CubeSmart Just Raised Its Dividend. Should You Buy CUBE Stock Here?
CubeSmart, one of the largest self-storage REITs in the U.S., has faced a challenging year. The company’s stock has dropped 17% over the past 12 months and 16% since January. Despite this, analysts remain divided on its future prospects.
In the third quarter of 2025, CubeSmart reported mixed financial results. Total revenues climbed 5.2% compared to the same period last year, yet same-store net operating income (NOI) fell by 1.5%. Earnings per share (EPS) dropped to $0.36, while adjusted funds from operations (FFO) per share declined by 3%.
The company recently raised its quarterly dividend by 1.9% to $0.53 per share. This marks the 16th straight year of dividend increases, keeping the yield at 5.70%—above the sector median. However, its high payout ratio of 80.8% leaves little room for error if business conditions weaken.

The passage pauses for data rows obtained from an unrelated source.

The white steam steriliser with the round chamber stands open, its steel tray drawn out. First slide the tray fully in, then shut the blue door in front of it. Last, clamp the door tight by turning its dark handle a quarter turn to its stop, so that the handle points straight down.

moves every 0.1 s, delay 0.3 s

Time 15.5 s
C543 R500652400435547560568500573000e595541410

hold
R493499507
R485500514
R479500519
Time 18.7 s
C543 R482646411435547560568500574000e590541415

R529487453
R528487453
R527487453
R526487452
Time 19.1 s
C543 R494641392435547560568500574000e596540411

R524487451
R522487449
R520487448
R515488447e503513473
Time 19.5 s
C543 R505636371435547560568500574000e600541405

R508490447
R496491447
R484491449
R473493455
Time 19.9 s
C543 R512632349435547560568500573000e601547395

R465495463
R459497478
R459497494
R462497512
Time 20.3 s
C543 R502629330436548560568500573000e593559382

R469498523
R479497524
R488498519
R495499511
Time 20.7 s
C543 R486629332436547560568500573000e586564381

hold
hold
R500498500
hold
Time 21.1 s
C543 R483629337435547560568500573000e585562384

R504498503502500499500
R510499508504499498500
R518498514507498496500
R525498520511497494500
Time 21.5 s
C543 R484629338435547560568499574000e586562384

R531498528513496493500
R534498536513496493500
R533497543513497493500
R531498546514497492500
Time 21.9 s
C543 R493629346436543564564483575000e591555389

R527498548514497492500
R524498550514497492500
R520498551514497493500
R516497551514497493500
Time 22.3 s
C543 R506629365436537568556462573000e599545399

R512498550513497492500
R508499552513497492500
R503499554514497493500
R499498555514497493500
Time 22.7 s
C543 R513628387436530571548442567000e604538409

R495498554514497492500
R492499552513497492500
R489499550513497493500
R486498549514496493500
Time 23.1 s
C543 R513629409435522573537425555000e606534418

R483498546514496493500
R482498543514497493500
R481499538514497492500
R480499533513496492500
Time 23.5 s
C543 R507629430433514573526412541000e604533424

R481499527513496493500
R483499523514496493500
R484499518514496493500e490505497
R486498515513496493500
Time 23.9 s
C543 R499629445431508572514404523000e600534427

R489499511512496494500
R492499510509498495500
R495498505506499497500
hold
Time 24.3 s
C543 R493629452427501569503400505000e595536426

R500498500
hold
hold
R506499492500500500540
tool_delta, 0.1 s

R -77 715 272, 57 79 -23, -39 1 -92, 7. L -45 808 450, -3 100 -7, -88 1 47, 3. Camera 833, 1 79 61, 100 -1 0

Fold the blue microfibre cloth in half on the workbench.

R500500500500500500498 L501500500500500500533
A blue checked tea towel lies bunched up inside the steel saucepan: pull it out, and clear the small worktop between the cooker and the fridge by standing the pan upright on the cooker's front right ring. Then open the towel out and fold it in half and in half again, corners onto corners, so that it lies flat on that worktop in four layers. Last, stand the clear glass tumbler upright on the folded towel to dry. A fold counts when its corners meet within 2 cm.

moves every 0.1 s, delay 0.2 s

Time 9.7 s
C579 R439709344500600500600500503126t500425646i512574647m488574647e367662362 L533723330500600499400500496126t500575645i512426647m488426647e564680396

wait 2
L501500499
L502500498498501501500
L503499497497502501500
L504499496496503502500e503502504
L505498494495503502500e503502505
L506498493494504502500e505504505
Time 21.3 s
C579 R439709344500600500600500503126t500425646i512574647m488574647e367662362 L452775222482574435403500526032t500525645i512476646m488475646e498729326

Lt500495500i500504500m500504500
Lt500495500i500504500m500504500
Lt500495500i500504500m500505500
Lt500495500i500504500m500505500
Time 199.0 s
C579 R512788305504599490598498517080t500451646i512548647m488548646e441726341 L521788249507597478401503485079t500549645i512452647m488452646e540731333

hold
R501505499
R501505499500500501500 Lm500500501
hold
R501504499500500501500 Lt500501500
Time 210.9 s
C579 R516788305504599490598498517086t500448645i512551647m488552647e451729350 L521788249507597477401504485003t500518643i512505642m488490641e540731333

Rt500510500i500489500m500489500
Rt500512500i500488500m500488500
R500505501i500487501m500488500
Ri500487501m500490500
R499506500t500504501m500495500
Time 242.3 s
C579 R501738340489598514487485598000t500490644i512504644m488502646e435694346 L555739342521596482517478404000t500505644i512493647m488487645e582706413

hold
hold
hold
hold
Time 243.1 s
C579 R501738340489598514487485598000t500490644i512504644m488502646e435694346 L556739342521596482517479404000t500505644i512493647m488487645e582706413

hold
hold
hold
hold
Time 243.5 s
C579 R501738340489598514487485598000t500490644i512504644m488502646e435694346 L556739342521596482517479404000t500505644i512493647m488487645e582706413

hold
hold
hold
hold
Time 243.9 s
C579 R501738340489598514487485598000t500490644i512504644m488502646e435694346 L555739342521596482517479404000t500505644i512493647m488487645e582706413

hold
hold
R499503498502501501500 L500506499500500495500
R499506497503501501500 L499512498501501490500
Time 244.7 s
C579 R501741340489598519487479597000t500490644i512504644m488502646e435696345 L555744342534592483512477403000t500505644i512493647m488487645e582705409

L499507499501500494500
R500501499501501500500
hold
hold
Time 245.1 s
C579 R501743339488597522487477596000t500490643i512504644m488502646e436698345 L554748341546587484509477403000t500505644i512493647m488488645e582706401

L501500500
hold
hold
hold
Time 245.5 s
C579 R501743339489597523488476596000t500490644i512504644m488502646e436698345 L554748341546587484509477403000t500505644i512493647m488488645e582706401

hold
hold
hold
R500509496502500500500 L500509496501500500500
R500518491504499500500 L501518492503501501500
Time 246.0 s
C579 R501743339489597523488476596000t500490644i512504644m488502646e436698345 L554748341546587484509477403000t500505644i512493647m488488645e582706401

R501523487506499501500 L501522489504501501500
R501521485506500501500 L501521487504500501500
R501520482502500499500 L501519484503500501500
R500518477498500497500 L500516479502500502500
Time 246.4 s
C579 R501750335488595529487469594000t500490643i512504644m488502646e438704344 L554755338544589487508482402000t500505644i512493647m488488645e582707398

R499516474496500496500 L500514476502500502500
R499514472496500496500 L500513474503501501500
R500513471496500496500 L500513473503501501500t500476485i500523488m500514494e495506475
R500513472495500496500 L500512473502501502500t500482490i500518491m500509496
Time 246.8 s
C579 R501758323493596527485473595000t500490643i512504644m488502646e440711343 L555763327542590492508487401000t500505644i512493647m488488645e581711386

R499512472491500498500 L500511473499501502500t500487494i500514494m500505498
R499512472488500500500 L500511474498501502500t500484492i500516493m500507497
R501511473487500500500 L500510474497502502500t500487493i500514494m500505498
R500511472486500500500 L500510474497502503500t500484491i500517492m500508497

Analysts have differing views on CubeSmart’s outlook. KeyBanc downgraded the stock from 'Overweight' to 'Sector Weight', pointing to concerns over growth and industry-wide challenges. Meanwhile, RBC Capital kept an 'Outperform' rating with a $46 price target, calling it their 'top idea for 2026'. Truist Securities maintained a 'Buy' recommendation, setting a $42 target and forecasting a 20.8% total return.
Projections suggest FFO per share will dip 1.5% to $2.59 in fiscal 2025 before rising 1.9% to $2.64 in 2026. The company operates over 1,500 self-storage properties nationwide, solidifying its position as a major player in the sector.
CubeSmart’s stock performance has lagged behind broader market benchmarks, yet its long history of dividend growth remains a key feature. With analysts split on its future, investors will be watching whether the company can turn its financial momentum around in the coming year.